Performance gap between vector<bool> and array

Question

I was trying to solve a coding problem in C++ which counts the number of prime numbers less than a non-negative number n.

So I first came up with some code:

int countPrimes(int n) {
    vector<bool> flag(n+1,1);
    for(int i =2;i<n;i++)
    {
        if(flag[i]==1)
            for(long j=i;i*j<n;j++)
                flag[i*j]=0;
    }
    int result=0;
    for(int i =2;i<n;i++)
        result+=flag[i];
    return result;
}

which takes 88 ms and uses 8.6 MB of memory. Then I changed my code into:

int countPrimes(int n) {
    // vector<bool> flag(n+1,1);
    bool flag[n+1] ;
    fill(flag,flag+n+1,true);
    for(int i =2;i<n;i++)
    {
        if(flag[i]==1)
            for(long j=i;i*j<n;j++)
                flag[i*j]=0;
    }
    int result=0;
    for(int i =2;i<n;i++)
        result+=flag[i];
    return result;
}

which takes 28 ms and 9.9 MB. I don't really understand why there is such a performance gap in both the running time and memory consumption. I have read relative questions like this one and that one but I am still confused.

EDIT: I reduced the running time to 40 ms with 11.5 MB of memory after replacing vector<bool> with vector<char>.

Answer 1

std::vector<bool> isn't like any other vector. The documentation says:

std::vector<bool> is a possibly space-efficient specialization of std::vector for the type bool.

That's why it may use up less memory than an array, because it might represent multiple boolean values with one byte, like a bitset. It also explains the performance difference, since accessing it isn't as simple anymore. According to the documentation, it doesn't even have to store it as a contiguous array.

Answer 2

std::vector<bool> is special case. It is specialized template. Each value is stored in single bit, so bit operations are needed. This memory compact but has couple drawbacks (like no way to have a pointer to bool inside this container).

Now bool flag[n+1]; compiler will usually allocate same memory in same manner as for char flag[n+1]; and it will do that on stack, not on heap.

Now depending on page sizes, cache misses and i values one can be faster then other. It is hard to predict (for small n array will be faster, but for larger n result may change).

As an interesting experiment you can change std::vector<bool> to std::vector<char>. In this case you will have similar memory mapping as in case of array, but it will be located at heap not a stack.

Answer 3

I'd like to add some remarks to the good answers already posted.

• The performance differences between std::vector<bool> and std::vector<char> may vary (a lot) between different library implementations and different sizes of the vectors.

  See e.g. those quick benches: clang++ / libc++(LLVM) vs. g++ / libstdc++(GNU).

• This: bool flag[n+1]; declares a Variable Length Array, which (despites some performance advantages due to it beeing allocated in the stack) has never been part of the C++ standard, even if provided as an extension by some (C99 compliant) compilers.
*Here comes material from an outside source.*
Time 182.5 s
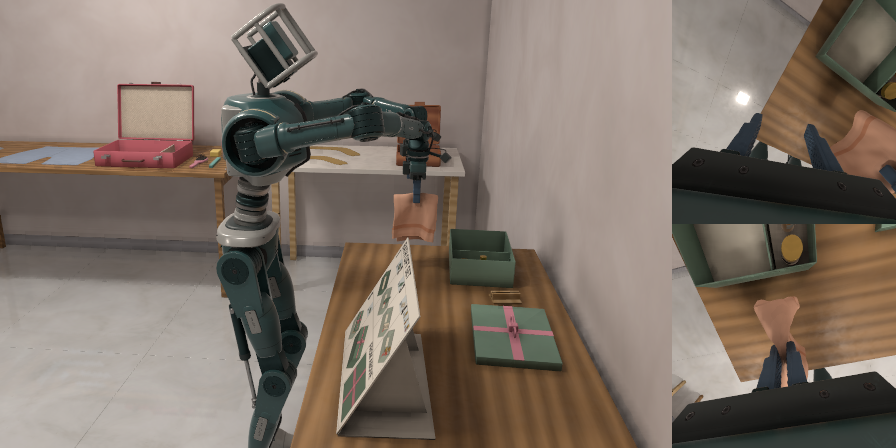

• Another way to increase the performances could be to reduce the amount of calculations (and memory occupation) by considering only the odd numbers, given that all the primes except for 2 are odd.

If you can bare the less readable code, you could try to profile the following snippet.

int countPrimes(int n)
{
    if ( n < 2 )
        return 0;
    // Sieve starting from 3 up to n, the number of odd number between 3 and n are
    int sieve_size = n / 2 - 1;
    std::vector<char> sieve(sieve_size); 
    int result = 1;  // 2 is a prime.

    for (int i = 0; i < sieve_size; ++i)
    {
        if ( sieve[i] == 0 )
        {
            // It's a prime, no need to scan the vector again
            ++result;
            // Some ugly transformations are needed, here
            int prime = i * 2 + 3;
            for ( int j = prime * 3, k = prime * 2; j <= n; j += k)
                sieve[j / 2 - 1] = 1;
        }
    }

    return result;
}

Edit

As Peter Cordes noted in the comments, using an unsigned type for the variable j

the compiler can implement j/2 as cheaply as possible. C signed division by a power of 2 has different rounding semantics (for negative dividends) than a right shift, and compilers don't always propagate value-range proofs sufficiently to prove that j will always be non-negative.

It's also possible to reduce the number of candidates exploiting the fact that all primes (past 2 and 3) are one below or above a multiple of 6.